Shadows of the Bed
Loving sleep is, more or less, a human instinct. A newborn infant sleeps roughly 20 hours a day, and once grown, aside from a few rare exceptions who need little or no sleep, most of us manage around 7 or 8 hours a night. But in this fast-spinning age, the luxury of waking up naturally, whenever the body decides, isn’t really available to most people. The folk tunes, the idleness, the wandering, the vagrants that Milan Kundera longs for in Slowness seem, against this backdrop, like an especially blessed kind of leisure.
Lying in bed can be a real pleasure. Lu You, lying idle in bed, once wrote “A Sudden Storm on the Fourth of the Eleventh Month” and “Spring Rain Clearing in Lin’an.” “All night the rain falls softly on the little tower; by dawn, deep in the lane, someone hawks apricot blossoms.” Such poetic lines have shaped no small amount of distinctly Chinese romantic fantasy — spring rain falling gently in the night over quiet streets, soaking and cleansing the thirsty alleys; by day, the poet, lingering in bed, is roused by the warm sun, half-aware of a peddler’s cry drifting in from outside. Chen Yuyi, too, as the ice thawed in the second lunar month, wrote: “A traveler’s days pass within the pages of poems; news of apricot blossoms arrives in the sound of rain.” The apricot blossoms here, the sound of rain — too delicate, too refined, falling short, in the end, of Lu You’s deft little tower.

The Qing-dynasty novelist Li Yu, stepping outside such poetic imagery, devoted a section of Sketches of Idle Pleasure specifically to beds and bed curtains. He wrote: “This bed is the thing I have shared half my life with — even ranked ahead, in some sense, of the wife who shared my hardships from our wedding day. Of all the things a person treats with the deepest regard, none surpasses this.” Here, Li Yu compares his bed to his own wife, which tells you he must have been someone who truly loved sleep. He also proposed four ways to beautify a bed: “First, let the bed bear flowers; second, let the curtain have a frame; third, the curtain should be fitted with a lock; fourth, the bed should wear a skirt.” Specifically, “letting the bed bear flowers” means placing potted flowers by the bedside; “letting the curtain have a frame” means setting up a mosquito net with an internal structure to keep insects out; “the curtain should be fitted with a lock” suggests a mosquito net with three fasteners, so mosquitoes can’t slip in; and “the bed should wear a skirt” means adding a valance to the bed, both for looks and ease of cleaning. Li Yu also wrote about his own methods for keeping a room cool in summer and warm in winter.

There’s a clear difference between the beds of the ancients and those of today. In the painting Reading by the Window, you can see a small folding screen placed at the head of the bed — what the ancients called a “painted screen,” “small screen,” or “pillow screen,” generally meant to block drafts. Ouyang Xiu’s “On a Plain Screen” likewise reflects the feeling he had for one such painted screen.

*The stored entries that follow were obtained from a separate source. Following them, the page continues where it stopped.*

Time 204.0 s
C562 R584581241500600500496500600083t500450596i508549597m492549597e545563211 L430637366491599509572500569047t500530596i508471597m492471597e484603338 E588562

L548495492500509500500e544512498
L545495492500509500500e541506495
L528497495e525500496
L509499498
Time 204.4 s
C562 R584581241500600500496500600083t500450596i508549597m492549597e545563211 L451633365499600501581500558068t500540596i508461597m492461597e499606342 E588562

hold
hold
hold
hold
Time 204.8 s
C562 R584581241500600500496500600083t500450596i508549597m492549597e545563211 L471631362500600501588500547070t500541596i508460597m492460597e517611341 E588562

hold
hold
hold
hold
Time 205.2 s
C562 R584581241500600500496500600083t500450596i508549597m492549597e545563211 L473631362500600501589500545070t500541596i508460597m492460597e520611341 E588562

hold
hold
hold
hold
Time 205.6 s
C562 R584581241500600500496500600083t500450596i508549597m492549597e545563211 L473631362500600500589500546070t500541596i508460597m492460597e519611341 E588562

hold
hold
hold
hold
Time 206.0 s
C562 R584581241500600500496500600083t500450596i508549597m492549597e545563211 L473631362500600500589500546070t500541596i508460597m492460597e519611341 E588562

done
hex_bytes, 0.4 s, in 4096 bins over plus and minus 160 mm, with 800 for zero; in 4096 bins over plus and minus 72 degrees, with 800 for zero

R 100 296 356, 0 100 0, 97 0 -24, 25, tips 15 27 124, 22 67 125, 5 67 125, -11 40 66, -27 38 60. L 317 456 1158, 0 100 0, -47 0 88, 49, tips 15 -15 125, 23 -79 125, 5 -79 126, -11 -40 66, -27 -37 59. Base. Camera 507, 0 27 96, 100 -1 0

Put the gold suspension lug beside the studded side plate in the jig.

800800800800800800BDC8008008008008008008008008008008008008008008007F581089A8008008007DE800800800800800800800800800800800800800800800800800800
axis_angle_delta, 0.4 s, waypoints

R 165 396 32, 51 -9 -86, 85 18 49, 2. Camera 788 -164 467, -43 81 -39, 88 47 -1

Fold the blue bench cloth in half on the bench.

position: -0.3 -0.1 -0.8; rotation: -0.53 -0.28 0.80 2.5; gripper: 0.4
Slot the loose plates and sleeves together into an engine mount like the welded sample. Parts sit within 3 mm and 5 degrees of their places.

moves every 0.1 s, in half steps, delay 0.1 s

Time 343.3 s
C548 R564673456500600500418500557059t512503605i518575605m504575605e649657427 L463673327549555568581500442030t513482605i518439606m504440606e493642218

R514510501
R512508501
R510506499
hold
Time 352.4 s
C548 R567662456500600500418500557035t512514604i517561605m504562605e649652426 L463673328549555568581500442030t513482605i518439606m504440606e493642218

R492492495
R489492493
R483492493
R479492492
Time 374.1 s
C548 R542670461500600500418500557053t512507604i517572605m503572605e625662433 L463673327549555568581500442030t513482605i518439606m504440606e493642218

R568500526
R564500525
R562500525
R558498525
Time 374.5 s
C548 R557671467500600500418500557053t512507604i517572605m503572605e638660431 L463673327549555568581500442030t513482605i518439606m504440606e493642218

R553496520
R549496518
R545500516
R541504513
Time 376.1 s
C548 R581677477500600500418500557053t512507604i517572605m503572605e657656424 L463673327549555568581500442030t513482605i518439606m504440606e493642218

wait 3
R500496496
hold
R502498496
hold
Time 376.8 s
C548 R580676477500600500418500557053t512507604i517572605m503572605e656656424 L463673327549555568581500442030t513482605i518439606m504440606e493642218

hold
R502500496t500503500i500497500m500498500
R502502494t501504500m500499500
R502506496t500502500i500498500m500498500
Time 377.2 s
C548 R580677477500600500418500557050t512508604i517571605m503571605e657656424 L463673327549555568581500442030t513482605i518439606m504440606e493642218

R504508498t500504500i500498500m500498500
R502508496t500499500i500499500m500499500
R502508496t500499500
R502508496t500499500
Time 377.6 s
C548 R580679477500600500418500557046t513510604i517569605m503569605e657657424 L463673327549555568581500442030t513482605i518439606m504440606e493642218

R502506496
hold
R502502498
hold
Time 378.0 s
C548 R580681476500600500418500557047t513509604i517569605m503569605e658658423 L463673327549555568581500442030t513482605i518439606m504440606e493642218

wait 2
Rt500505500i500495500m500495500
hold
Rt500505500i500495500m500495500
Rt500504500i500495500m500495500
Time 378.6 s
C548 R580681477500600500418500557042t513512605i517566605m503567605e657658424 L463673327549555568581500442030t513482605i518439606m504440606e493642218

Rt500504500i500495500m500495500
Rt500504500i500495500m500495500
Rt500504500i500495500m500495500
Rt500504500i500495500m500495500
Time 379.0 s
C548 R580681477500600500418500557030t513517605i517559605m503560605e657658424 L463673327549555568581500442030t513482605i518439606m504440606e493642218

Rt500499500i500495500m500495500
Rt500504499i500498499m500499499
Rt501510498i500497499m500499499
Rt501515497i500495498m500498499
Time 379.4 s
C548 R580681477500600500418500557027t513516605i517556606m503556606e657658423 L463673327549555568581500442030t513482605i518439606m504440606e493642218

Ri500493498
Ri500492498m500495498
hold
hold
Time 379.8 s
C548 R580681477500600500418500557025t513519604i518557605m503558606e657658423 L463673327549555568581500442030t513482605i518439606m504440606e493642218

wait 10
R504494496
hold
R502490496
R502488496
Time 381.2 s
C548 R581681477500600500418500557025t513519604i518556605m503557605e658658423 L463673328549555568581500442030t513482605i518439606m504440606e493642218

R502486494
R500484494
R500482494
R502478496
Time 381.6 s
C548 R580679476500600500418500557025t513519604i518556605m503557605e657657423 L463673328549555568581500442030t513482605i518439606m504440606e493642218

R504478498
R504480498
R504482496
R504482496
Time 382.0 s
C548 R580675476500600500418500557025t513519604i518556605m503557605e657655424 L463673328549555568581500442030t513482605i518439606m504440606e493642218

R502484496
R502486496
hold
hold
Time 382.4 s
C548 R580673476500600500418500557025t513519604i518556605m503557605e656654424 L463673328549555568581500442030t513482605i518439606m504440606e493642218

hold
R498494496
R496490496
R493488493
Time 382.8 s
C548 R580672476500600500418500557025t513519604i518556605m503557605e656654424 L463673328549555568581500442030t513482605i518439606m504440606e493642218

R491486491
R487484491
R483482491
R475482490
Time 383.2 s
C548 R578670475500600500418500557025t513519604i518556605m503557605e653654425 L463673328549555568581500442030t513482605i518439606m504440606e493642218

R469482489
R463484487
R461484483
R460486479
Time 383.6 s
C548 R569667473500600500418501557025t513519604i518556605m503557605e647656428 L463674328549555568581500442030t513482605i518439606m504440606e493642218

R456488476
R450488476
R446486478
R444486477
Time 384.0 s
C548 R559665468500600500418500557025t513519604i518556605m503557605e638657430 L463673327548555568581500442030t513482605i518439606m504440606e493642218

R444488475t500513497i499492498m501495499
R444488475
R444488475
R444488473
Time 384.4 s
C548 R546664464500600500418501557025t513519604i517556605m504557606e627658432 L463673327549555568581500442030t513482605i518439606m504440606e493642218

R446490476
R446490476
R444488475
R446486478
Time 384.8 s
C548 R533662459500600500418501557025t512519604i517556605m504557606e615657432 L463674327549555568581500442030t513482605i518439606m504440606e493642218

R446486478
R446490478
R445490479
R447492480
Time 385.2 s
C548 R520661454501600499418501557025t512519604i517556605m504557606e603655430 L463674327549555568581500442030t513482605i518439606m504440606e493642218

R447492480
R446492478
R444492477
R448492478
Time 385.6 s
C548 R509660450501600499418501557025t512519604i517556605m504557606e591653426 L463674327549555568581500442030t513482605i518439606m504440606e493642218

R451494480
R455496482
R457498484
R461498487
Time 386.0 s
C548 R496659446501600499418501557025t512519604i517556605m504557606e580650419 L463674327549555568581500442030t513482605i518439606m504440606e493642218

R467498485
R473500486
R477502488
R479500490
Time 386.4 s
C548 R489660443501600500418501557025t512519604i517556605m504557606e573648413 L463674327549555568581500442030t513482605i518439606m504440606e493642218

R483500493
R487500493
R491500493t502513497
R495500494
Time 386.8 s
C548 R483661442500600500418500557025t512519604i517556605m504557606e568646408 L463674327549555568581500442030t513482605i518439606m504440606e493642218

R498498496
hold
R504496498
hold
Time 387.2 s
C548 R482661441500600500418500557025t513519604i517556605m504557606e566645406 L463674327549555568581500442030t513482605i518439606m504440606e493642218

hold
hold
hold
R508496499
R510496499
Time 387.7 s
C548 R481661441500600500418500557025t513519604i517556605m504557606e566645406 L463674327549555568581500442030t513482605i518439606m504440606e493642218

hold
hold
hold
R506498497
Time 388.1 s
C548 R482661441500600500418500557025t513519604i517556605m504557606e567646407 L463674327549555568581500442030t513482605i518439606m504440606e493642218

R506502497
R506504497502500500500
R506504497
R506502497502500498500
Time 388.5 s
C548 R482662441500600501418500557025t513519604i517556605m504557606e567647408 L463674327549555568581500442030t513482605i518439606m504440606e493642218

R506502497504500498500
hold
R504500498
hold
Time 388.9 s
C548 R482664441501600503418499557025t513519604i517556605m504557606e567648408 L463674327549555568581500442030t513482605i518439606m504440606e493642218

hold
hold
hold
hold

Before the Tang and Song dynasties, beds were more like the one shown in Admonitions of the Court Instructress by the Jin-dynasty painter Gu Kaizhi — typically designed with railings enclosing them, a structure that can later be seen in Japan as well. This kind of fixture always struck me as a bit stifling and rigid. Such beds were probably meant either to conceal certain private acts, or to keep children from rolling off while asleep.

European beds show a different sensibility altogether. Take, for instance, the architecture and ornamentation seen in the film Marie Antoinette — the Rococo-style beds still carry forward the lavish extravagance of the Baroque period, and amid all that extreme opulence, you can already glimpse the first hints of the simplicity that would follow classical styles. As Neoclassicism, naturalism, and rationalism developed, later European architecture abandoned those wanton, eccentric, overly ornate lines. Setting aside architectural aesthetics, if you look closely at the beds in that film, you’ll notice a similarity to Jin-dynasty beds: both feature large bed curtains. What might this mean? Is it a tool for concealment used by people of high status? Or is it simply, like the painted screen, just a device to block drafts?
Of course, the gold-and-jade splendor of those European headboards is far less interesting to me than the Chinese painted screen. The landscape paintings and paintings of court ladies on a painted screen tell so many stories. Records of the Listener mentions someone who kept seeing a beautiful woman every time the lights went out, and who later discovered, upon taking the screen apart, the secret behind it: underneath the screen was an older painting, and the woman in that older painting had become a spirit.
I’ve been troubled by my bed lately. Last night I took some Unisom and slept without a single dream — “Drink one cup at dawn and sleep through a whole nap; what in this world is worth all the fuss?”